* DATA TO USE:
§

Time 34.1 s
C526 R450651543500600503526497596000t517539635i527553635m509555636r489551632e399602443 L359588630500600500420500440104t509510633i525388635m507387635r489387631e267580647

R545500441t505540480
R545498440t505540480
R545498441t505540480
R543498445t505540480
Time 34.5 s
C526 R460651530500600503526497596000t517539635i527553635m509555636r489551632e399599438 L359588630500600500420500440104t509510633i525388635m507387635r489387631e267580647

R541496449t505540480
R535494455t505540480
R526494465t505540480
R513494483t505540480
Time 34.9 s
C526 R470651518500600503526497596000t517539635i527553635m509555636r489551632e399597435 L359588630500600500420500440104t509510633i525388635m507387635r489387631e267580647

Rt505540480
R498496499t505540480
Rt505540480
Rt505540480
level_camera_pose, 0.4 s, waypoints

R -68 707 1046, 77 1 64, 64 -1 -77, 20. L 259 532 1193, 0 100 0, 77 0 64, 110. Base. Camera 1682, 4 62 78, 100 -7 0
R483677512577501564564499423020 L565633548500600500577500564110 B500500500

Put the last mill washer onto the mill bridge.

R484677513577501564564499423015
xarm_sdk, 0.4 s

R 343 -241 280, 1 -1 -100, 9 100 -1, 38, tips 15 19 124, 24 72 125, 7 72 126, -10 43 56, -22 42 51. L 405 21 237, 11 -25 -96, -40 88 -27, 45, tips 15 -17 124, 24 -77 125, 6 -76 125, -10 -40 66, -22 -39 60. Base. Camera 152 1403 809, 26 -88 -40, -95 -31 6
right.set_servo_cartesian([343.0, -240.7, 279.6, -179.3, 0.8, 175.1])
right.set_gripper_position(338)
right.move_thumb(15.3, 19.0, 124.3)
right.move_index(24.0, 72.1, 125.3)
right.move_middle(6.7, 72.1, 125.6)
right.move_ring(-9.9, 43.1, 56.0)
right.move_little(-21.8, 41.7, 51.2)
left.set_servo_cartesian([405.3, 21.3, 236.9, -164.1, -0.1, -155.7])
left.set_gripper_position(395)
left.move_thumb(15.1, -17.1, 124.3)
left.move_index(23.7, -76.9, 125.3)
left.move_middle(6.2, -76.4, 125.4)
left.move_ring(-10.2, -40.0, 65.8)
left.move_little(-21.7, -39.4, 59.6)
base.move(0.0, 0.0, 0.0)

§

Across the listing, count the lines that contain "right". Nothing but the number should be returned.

7